Cabinet Minister, Government of Punjab
- Cabinet: Mann ministry
- Chief Minister: Bhagwant Mann
- Ministry and Departments: Information & Public Relations; New and Renewable Energy Sources; Housing and Urban Development; Printing & Stationery;

Member of the Punjab Legislative Assembly
- Incumbent
- Assumed office March 2017
- Preceded by: Parminder Singh Dhindsa
- Constituency: Sunam

Convener of Aam Aadmi Party Punjab
- Incumbent
- Assumed office 22 November 2024
- Preceded by: Bhagwant Mann Budh Ram Singh (acting)

Co-convener of Aam Aadmi Party Punjab
- In office 10 May 2017 – 17 March 2018
- Preceded by: Post established
- Succeeded by: Balbir Singh
- In office 31 January 2019 – 22 November 2024
- Preceded by: Balbir Singh
- Succeeded by: Amansher Singh

Personal details
- Born: 12 August 1974 (age 52) Sunam, Punjab, India
- Party: Aam Aadmi Party (2016-present)
- Other political affiliations: Indian National Congress (till 2016)
- Children: 2
- Education: Panjab University, Chandigarh

= Aman Arora =

Indian politician

Aman Arora is an Indian politician. He is currently a Member of the Legislative Assembly for Sunam Assembly constituency and is the president of the Punjab state unit of the Aam Aadmi Party.

==Political career==
Arora was elected from Sunam constituency for the first time as an MLA in the March 2017 Punjab Legislative Assembly election by a record 30,307 votes. He was re-elected as an MLA from Sunam and defeated his nearest opponent Jaswinder Singh Dhiman of Congress with a margin of 75,277 votes. He is the co-president of the Punjab state unit of AAP. The son of Bhagwan Das Arora, two-time MLA and Minister of Punjab, he joined politics at an early age and contested elections from Sunam twice, in 2007 and 2012, on the ticket of the Indian National Congress. In January 2016, after being influenced by Arvind Kejriwal’s politics of the common man, he joined the Aam Aadmi Party.

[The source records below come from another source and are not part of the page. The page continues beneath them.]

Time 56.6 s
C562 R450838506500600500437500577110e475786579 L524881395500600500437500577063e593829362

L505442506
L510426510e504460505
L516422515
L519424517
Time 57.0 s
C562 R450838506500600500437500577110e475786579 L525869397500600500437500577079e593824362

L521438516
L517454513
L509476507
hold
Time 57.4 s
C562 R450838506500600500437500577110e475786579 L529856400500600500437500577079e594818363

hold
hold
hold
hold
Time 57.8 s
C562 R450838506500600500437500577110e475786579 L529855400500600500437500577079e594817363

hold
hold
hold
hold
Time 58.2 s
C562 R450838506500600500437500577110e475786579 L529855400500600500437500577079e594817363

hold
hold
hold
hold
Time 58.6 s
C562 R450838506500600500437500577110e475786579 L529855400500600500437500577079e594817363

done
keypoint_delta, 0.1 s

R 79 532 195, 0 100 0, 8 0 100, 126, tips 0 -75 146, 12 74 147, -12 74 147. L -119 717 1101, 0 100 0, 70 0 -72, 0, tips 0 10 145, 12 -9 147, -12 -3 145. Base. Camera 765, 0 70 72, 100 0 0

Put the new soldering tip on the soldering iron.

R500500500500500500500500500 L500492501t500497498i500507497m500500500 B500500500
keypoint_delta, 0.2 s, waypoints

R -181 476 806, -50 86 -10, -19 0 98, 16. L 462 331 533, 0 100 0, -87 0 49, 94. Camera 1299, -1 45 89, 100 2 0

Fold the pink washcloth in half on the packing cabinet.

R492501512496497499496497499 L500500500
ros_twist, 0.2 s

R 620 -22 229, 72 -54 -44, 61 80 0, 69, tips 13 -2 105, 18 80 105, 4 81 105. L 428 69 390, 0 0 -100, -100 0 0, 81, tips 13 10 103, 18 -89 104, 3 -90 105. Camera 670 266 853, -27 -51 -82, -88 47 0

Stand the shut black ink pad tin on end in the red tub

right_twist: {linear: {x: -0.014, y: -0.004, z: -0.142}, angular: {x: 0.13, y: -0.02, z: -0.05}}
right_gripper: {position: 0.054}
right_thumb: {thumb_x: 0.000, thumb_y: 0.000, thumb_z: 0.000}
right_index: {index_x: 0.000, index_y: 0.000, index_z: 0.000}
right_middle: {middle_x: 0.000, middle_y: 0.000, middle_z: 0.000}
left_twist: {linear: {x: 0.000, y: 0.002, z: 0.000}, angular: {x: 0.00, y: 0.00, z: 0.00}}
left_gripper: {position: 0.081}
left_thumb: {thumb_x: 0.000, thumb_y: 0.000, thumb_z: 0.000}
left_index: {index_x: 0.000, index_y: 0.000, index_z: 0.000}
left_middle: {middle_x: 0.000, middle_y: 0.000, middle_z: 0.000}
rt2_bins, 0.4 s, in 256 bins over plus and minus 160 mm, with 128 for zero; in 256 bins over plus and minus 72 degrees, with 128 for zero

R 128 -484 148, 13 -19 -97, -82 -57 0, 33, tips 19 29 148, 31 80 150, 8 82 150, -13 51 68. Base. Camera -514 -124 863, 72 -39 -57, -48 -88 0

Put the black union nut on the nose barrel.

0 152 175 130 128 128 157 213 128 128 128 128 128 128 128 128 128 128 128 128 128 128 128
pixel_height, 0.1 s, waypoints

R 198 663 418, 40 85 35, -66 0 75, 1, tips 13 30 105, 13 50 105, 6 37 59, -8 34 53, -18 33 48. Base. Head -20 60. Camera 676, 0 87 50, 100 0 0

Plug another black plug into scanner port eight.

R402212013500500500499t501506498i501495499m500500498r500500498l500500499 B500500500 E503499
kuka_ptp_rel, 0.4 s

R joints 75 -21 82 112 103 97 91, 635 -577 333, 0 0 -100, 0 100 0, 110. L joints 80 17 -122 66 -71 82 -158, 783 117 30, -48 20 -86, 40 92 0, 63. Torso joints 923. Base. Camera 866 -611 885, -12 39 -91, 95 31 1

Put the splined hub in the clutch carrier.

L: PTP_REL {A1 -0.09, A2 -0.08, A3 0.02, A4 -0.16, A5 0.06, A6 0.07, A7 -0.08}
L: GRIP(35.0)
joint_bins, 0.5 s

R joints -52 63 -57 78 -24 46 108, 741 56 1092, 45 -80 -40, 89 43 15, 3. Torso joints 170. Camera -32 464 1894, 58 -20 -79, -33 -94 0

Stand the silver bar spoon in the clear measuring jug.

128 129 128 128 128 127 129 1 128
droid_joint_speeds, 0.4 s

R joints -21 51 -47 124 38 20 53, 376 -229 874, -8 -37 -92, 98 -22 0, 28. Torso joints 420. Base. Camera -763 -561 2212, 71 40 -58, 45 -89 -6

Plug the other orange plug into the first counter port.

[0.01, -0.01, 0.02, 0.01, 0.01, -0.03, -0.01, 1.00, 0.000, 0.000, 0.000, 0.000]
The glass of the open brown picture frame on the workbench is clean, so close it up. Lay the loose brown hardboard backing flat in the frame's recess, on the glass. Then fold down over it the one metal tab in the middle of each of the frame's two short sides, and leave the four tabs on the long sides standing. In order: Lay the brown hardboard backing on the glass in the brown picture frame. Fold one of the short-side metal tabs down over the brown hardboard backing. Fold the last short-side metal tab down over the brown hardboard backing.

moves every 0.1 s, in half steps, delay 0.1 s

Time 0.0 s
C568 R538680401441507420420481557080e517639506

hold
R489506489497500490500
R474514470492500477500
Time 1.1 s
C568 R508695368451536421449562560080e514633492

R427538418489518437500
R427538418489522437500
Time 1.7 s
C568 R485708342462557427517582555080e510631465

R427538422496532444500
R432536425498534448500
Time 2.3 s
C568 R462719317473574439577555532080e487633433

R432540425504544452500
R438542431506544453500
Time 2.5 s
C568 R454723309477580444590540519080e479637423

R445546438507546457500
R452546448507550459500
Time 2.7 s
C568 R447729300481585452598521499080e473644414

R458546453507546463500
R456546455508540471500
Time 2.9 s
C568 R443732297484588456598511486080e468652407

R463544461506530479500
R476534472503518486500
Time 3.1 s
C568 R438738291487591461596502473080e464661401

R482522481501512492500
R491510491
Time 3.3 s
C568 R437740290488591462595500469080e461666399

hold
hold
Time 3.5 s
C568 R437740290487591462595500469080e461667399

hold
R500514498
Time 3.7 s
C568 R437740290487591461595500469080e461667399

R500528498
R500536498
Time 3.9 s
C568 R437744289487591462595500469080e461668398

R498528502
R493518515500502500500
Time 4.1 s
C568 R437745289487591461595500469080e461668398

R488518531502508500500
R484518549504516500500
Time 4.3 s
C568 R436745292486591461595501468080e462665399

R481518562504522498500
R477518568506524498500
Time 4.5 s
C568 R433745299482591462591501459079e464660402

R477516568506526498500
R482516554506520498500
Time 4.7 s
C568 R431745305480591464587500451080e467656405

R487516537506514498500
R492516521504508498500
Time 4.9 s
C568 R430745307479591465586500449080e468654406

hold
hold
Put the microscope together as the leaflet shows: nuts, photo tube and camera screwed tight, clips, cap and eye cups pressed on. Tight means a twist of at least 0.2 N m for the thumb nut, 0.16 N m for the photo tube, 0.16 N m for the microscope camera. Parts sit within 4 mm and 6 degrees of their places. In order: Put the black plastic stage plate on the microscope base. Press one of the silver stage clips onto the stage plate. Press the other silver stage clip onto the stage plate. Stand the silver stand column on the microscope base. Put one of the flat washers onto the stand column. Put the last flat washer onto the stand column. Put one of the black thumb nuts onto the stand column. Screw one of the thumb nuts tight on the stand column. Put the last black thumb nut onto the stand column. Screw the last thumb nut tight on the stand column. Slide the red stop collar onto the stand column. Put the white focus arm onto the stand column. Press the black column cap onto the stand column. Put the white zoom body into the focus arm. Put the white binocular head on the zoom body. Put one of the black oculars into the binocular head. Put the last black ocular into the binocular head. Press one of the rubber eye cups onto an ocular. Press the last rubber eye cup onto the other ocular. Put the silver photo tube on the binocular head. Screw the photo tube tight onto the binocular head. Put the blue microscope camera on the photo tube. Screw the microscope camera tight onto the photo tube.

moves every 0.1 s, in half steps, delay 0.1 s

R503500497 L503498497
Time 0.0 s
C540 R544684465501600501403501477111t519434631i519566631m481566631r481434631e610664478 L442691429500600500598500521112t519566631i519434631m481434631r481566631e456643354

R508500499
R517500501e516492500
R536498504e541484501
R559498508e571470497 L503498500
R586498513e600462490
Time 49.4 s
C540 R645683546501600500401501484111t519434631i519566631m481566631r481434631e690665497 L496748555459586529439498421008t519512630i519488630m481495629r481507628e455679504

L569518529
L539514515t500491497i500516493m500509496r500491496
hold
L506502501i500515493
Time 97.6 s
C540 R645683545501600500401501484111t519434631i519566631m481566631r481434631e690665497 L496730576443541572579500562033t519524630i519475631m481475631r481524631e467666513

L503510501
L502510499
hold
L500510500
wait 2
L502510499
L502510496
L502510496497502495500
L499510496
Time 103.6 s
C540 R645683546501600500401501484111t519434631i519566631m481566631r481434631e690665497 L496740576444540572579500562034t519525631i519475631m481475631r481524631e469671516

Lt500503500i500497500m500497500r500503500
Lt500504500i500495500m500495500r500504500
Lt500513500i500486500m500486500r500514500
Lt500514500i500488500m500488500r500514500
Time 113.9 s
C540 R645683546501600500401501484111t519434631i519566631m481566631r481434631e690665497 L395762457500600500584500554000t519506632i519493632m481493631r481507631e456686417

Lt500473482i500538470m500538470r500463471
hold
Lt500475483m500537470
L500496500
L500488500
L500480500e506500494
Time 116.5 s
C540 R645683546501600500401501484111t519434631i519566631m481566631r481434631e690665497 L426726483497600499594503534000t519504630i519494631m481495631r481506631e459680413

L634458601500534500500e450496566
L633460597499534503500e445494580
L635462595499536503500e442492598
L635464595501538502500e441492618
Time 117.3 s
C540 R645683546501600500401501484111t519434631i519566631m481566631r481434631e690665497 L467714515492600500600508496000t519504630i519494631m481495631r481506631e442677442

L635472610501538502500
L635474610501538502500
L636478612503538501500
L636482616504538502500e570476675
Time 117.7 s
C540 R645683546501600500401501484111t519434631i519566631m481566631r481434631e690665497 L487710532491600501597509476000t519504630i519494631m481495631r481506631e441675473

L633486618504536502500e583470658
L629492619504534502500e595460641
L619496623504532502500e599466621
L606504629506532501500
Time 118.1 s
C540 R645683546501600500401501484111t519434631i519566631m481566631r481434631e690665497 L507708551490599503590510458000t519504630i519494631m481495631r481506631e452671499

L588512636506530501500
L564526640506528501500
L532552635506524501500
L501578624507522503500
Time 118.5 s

He became the co-convener of Aam Aadmi Party on 10 May 2017. He resigned from this post after apology by Arvind Kejriwal from Bikram Singh Majithia. In 2019 before 2019 Indian general election in Punjab he was appointed the chief of election campaign committee.

The Aam Aadmi Party gained a strong 79% majority in the sixteenth Punjab Legislative Assembly by winning 92 out of 117 seats in the 2022 Punjab Legislative Assembly election. MP Bhagwant Mann was sworn in as Chief Minister on 16 March 2022.

==Member of Legislative Assembly==
He represents the Sunam Assembly constituency as MLA in Punjab Assembly.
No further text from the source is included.